Generative AI training in the crosshairs as ICO set to examine legality of personal data use
Generative AI training methods have sparked controversy in recent months due to concerns over data privacy and an influx of lawsuits against major industry players. The Information Commissioner’s Office (ICO) is now stepping in to scrutinize the legality of these training methods and their use of personal data.
The development of large language models (LLMs) like ChatGPT, which heavily rely on massive amounts of data collected through web scraping, has garnered significant attention. However, this practice has raised alarming questions about data privacy and potential copyright infringements for developers.

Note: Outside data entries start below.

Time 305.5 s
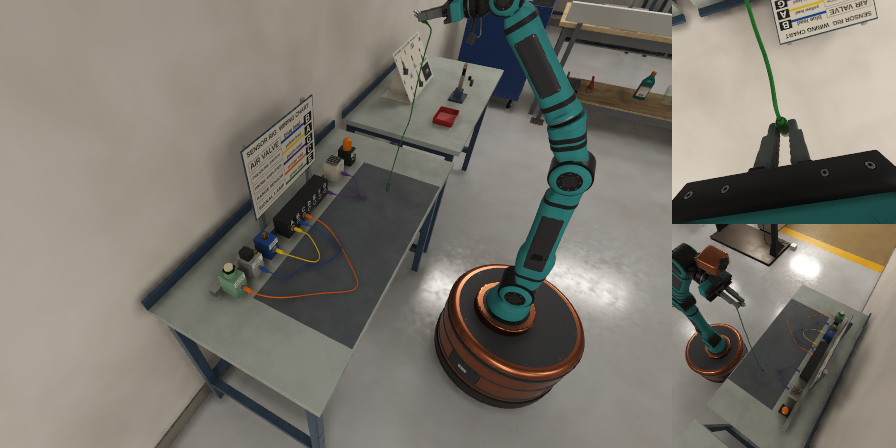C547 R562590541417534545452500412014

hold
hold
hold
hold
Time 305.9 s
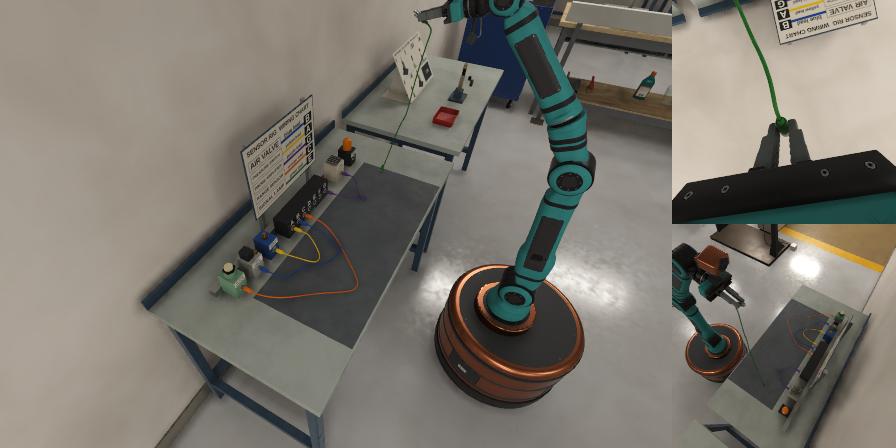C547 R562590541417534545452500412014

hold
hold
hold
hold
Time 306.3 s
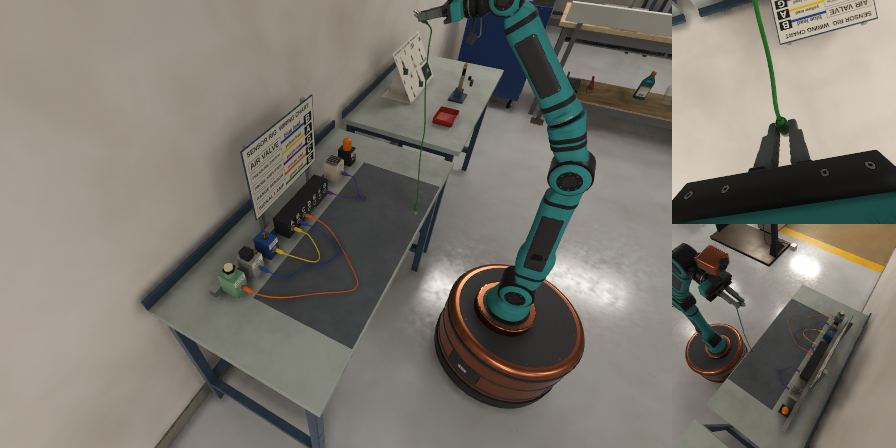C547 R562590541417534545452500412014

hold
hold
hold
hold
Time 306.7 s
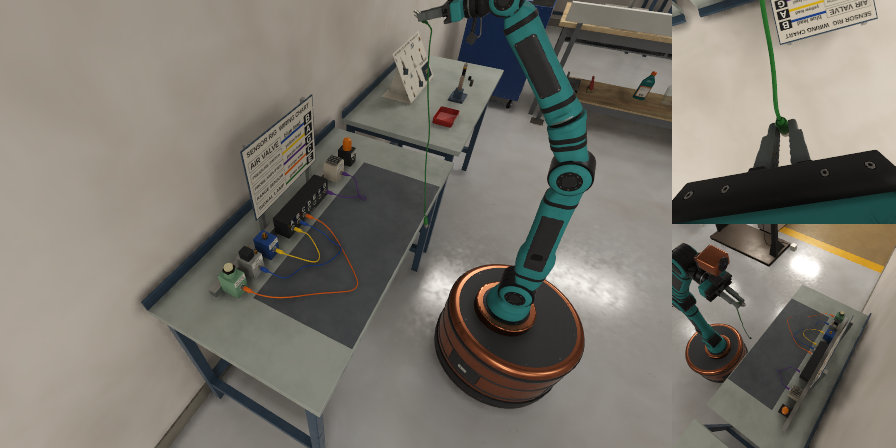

The ICO recognizes the need for clarity in the AI space and plans to engage with developers to shed light on various aspects of data protection laws as they pertain to generative AI. Key areas of concern include determining the appropriate lawful basis for training generative AI models, understanding the application of the purpose limitation principle in generative AI development and deployment, ensuring compliance with the accuracy principle, and meeting expectations in terms of data subject rights.
Over the next few months, the ICO will release guidance outlining how the UK GDPR and the Data Protection Act (2018) affect generative AI training methods. The ICO aims to offer certainty to the industry regarding its obligations while safeguarding individuals’ information rights and freedoms.
Stephen Almond, the ICO’s executive director for regulatory risk, emphasized the transformative potential of generative AI for society. He stated, This call for views will help the ICO provide industry with certainty regarding its obligations and safeguard people’s information rights and freedoms.
Under the UK GDPR, the purpose of data processing must be legitimate and necessary, with the individual’s interests not outweighing the pursued interest. The ICO’s current stance is that legitimate interests can serve as a valid basis for training generative AI models using web-scraped data, as long as developers can pass a three-part test.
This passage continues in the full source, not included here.